Not only are there languages which tend to use fewer words than we do, but there are also languages which use more on a regular, normal basis; take Spanish for example. Besides having the word mano to mean “hand”, and brazo for the “arm”, it is usual to distinguish between brazo and antebrazo, which is the “forearm”. You might be tempted to argue that we also have the word “forearm” in English, and while this is of course true, the fact of the matter is that this word is not in normal, everyday use in the way that it is in Spanish.

 

In modern Greek, the word χέρι (heri) is used to mean both “arm” and “hand”, while πόδι (podi) means both “foot” and “leg”. It seems unlikely that Greek speakers were doing radically different work from their counterparts in Italy, where braccio and mano distinguish between arm and hand respectively, while the difference between foot and leg is expressed with piede and gamba. Or, even closer to home, Greek and Turkish speakers lived side by side, often living very similar lives, but Turkish speakers differentiated between kol (arm) and el (hand). There doesn’t seem to be any practical, logical reason for one language to need the extra words, while the other doesn’t. I suspect that we will never know the answer as to why, but it is an interesting linguistic phenomenon nonetheless!

6 thoughts on “Out on a Limb

  1. In Irish, there is no ‘lámh’ can mean hand or arm, ‘sciathán’ can mean arm or wing (that of a bird) and ‘géag’ can mean a human limb or branch (I realise that tree-limb is sometimes used in English but it’s unusual).

    • That’s very interesting re sciathán. I wonder how many languages have the same word for arm/ wing. It seems quite logical, when you think about it! In Greek you might use “tree-limb” in a very poetic sense, perhaps in a work of literature, but certainly not in ordinary language! Would the same word be used in Irish for a limb of a dog or cat or some other animal too?

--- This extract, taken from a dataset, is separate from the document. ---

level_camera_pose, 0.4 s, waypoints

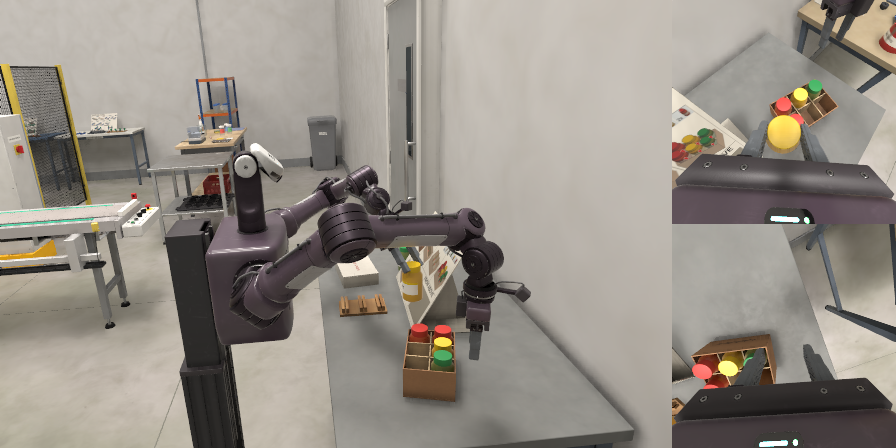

  2. When ever you learn that one language doesn’t differentiate such a term that another language renders differently or more specifically it’s always a difficult concept to comprehend? I should imagine that all languages throughout their development have varying degrees of metonymy for a variety of terms in its vocabulary:

    English Arm: (upper arm > elbow > forearm > wrist) > hand > fingers
    Greek χέρι: (βραχίονας > αγκώνας> πήχης > καρπός) > χέρι > δάχτυλα
    chéri: (brachíonas > agkónas > píchis > karpós) > chéri > dáchtyla

    The Brythonic Celtic languages differentiate between arm and hand it doesn’t however, have a specific word like English for ‘upper arm’ and I don’t think Cornish has a separate word for ‘forearm’ although it does have two words for hand, leuv is an open
    hand and dorn is a closed hand or fist (Welsh: dwrn):

    Welsh braich: (? > elin > blaen y fraich > arddwrn) > llaw
    Breton brec’h: (? > ilin > arvrec’h > arzorn) > dorn
    Cornish bregh: (? > elin > ? > konna-bregh) > leuv > dorn

    Welsh, Cornish and Breton also have separate ‘dual’ words for ‘pairs of’ body parts:

    both arms: (Cornish) diwvregh (Breton) divrec’h
    both elbows: (Cornish) dewelin
    both forearms (Breton) divarvrec’h
    both wrists (Cornish) dewgonna-bregh
    both hands (Cornish) dewdhorn diwla/diwleuw (Breton) diwla/daouarn (Welsh) dwylaw/dwylo

    • I do think it is interesting that the Brythonic languages have the dual form. I was looking at instances of duality just recently in Slovenian, too. I wonder if it is the remnants of a much more important linguistic phenomenon than it is today, and what that says about the culture in which it developed. Re Greek: βραχίονας and πήχης do exist, of course, but they are not words that are generally used much, you hardly ever hear them.

      • I should imagine in the case of Welsh which it seems is either losing or just doesn’t use its dual form nouns as much as is evident in Cornish and Breton, it’s the actual word for ‘both’ (y ddau/ddwy) being the same word for ‘two’ that benefits from greater emphasis by having it prefixed to whichever noun it’s qualifying to reduce any ambiguity?

  3. Russian not only has one word for ‘hand/arm’ and one for ‘foot/leg’, but also one for ‘finger/toe’, like technical English digit. They are рука (ruka), нога (noga), палец (pal’ets) respectively.